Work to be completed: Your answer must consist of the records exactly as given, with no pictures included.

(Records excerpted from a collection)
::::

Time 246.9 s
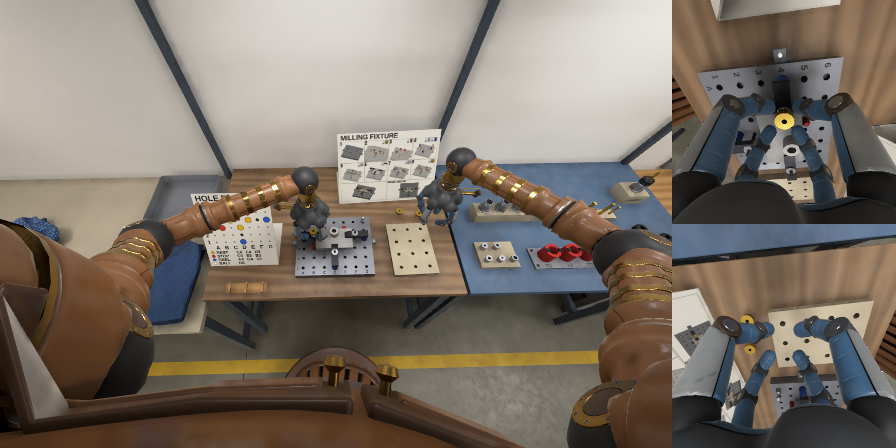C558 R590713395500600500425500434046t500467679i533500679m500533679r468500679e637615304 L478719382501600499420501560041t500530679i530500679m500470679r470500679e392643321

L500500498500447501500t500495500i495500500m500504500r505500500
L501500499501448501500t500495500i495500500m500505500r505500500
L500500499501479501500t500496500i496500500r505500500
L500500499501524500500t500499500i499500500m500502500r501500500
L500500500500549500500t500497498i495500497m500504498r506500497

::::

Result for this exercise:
Time 246.9 s
C558 R590713395500600500425500434046t500467679i533500679m500533679r468500679e637615304 L478719382501600499420501560041t500530679i530500679m500470679r470500679e392643321

L500500498500447501500t500495500i495500500m500504500r505500500
L501500499501448501500t500495500i495500500m500505500r505500500
L500500499501479501500t500496500i496500500r505500500
L500500499501524500500t500499500i499500500m500502500r501500500
L500500500500549500500t500497498i495500497m500504498r506500497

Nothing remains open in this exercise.